- Flag
- Nickname: Remsen City
- Motto: "Set in rural Welsh tradition"
- Location in Oneida County and the state of New York.
- Coordinates: 43°19′39″N 75°11′12″W﻿ / ﻿43.32750°N 75.18667°W
- Country: United States
- State: New York
- County: Oneida
- Town: Remsen, Trenton
- Village: 1845

Area
- • Total: 0.37 sq mi (0.96 km^{2})
- • Land: 0.37 sq mi (0.96 km^{2})
- • Water: 0 sq mi (0.00 km^{2})
- Elevation: 1,184 ft (361 m)

Population (2020)
- • Total: 431
- • Density: 1,157.6/sq mi (446.96/km^{2})
- Time zone: UTC-5 (Eastern (EST))
- • Summer (DST): UTC-4 (EDT)
- ZIP code: 13438
- Area code: 315
- FIPS code: 36-61115
- GNIS feature ID: 2391090
- Website: villageremsen.digitaltowpath.org:10043/content

= Remsen (village), New York =

Remsen is a village in Oneida County, New York, United States. The population was 431 at the 2020 census. The village is in the southwestern part of the town of Remsen.

The Remsen Barn Festival of the Arts (FOTA) is held in late September. The first Barn Festival was in 1980. Thousands of visitors attend this yearly event on Main street.

The Mohawk, Adirondack and Northern Railroad (MHWA) Railroad crosses the town. The Adirondack Scenic Railroad utilizes the MHWA's trackage from Utica to just north of the village, diverting onto its own trackage (former NYC Adirondack Division)

== History ==
Oneida County was formed and the town of Remsen was organized on March 15, 1798. The village of Remsen was incorporated in 1845. The town was divided to create the town of Forestport on November 24, 1869.

==Geography==
Remsen is located at (43.327589, -75.186734).

According to the United States Census Bureau, the village has a total area of 0.4 square mile (1.0 km^{2}), all land. Cincinnati Creek flows through the village from north to south.

==Demographics==

At the 2000 census, there were 431 people, 202 households and 136 families residing in the village. The population density was 1,431.9 PD/sqmi. There were 229 housing units at an average density of 617.5 /sqmi. The racial makeup of the village was 97.18% White, 0.75% Black or African American, 0.19% Native American, 0.75% Asian, and 1.13% from two or more races. Hispanic or Latino of any race were 0.19% of the population.

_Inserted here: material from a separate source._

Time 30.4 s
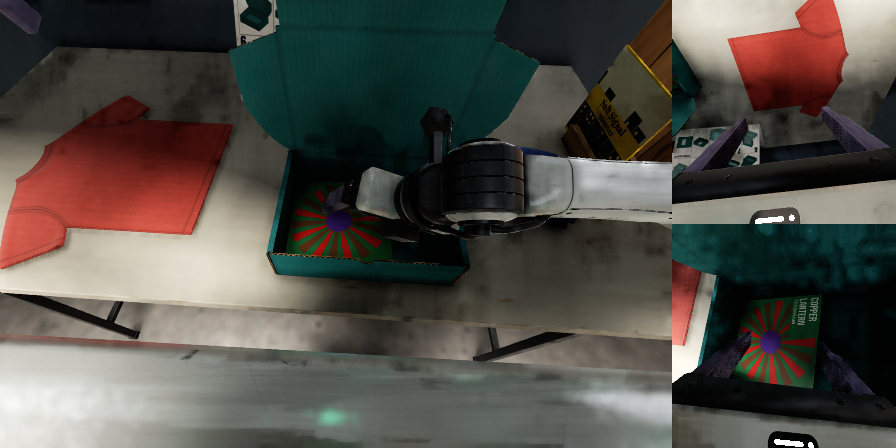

There were 202 households, of which 36.1% had children under the age of 18 living with them, 49.0% were married couples living together, 15.8% had a female householder with no male present, and 32.2% were non-families. 24.3% of all households were made up of individuals, and 10.4% had someone living alone who was 65 years of age or older. The average household size was 2.63 and the average family size was 3.12.

27.7% of the population were under the age of 18, 12.2% from 18 to 24, 27.9% from 25 to 44, 22.6% from 45 to 64, and 9.6% who were 65 years of age or older. The median age was 32 years. For every 100 females, there were 88.3 males. For every 100 females age 18 and over, there were 94.9 males.

The median household income was $29,485 and the median family income was $32,625. Males had a median income of $27,083 versus $23,750 for females. The per capita income for the village was $12,625. About 17.5% of families and 19.0% of the population were below the poverty line, including 22.1% of those under age 18 and 13.7% of those age 65 or over.

Historical population
| Census | Pop. | Note | %± |
| 1870 | 289 |  | — |
| 1890 | 358 |  | — |
| 1900 | 389 |  | 8.7% |
| 1910 | 421 |  | 8.2% |
| 1920 | 448 |  | 6.4% |
| 1930 | 437 |  | −2.5% |
| 1940 | 422 |  | −3.4% |
| 1950 | 483 |  | 14.5% |
| 1960 | 567 |  | 17.4% |
| 1970 | 602 |  | 6.2% |
| 1980 | 621 |  | 3.2% |
| 1990 | 518 |  | −16.6% |
| 2000 | 531 |  | 2.5% |
| 2010 | 508 |  | −4.3% |
| 2020 | 431 |  | −15.2% |
U.S. Decennial Census

==Education==
It is in the Remsen Central School District.